Затем она поспешила к креслу и уселась в него с видом притворного внимания.
– Лукреция, дорогая моя, – объявил, входя в комнату Чезаре, – я вижу, ты подготовилась к нашей встрече и сделала так, что мы одни.
– Да, Чезаре. Так что ты хочешь мне сообщить?
– Вчера на улице об этом слишком опасно было говорить, сестренка, – он подошел к окну и выглянул. – А, празднества все продолжаются… Мимы, маски… Джованни Сфорца сейчас на улице или по-прежнему сидит взаперти и тоскует о своем драгоценном Пезаро?
– Тоскует о Пезаро.
– Ну что ж, пусть мечтает, пока может мечтать, – мрачно усмехнулся Чезаре. – Недолго ему осталось.
– Ты говорил о своих планах…
– Да, сестра. У меня есть определенные планы. Меня бесит сама мысль о том, что ты вынуждена коротать свои дни с этим провинциальным болваном. Он заслуживает смерти уже хотя бы потому, что осмелился жениться на моей прекрасной сестре.
– Бедный Джованни, но его заставили это сделать.
– Ты жаждешь свободы, а поскольку я – самый щедрый брат в мире, я стремлюсь удовлетворять все твои желания.
– Да, Чезаре, ты всегда был добр ко мне, и мне всегда было хорошо рядом с тобою.
Чезаре принялся мерить шагами комнату.
– Отец и я не рассказывали тебе раньше о наших планах.

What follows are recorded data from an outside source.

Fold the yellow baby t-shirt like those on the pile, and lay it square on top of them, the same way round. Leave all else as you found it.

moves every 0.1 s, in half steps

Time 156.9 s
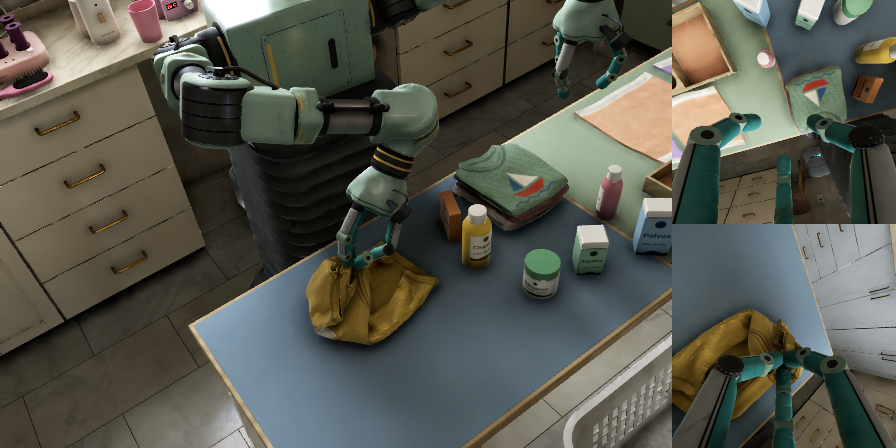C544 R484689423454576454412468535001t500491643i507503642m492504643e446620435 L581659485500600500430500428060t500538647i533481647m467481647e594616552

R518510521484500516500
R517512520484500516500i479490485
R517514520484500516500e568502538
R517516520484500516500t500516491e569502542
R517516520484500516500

Потому что мы знаем: ты такая юная и нежная, ты всегда жалела даже рабов, заслуживших наказание, и просила за них. И мы полагали, что ты станешь просить нас пощадить и твоего мужа… Но мы знаем, как жаждешь ты избавиться от него… Даже и мы хотим видеть тебя снова свободной.
– И каков твой план, Чезаре? – медленно произнесла Лукреция.
– Избавиться от него.
– Ты хочешь сказать… убить его?
– Не думай о том, как это произойдет, сестренка. Думай о том, что вскорости он перестанет тебя беспокоить.
– И когда вы намереваетесь это совершить?
– В ближайшие дни.
– Вы пригласите его на пирушку или… он встретит в темном переулке разбойников?
– Наш дорогой Сфорца никуда один не выходит. Я думаю, это будет пирушка.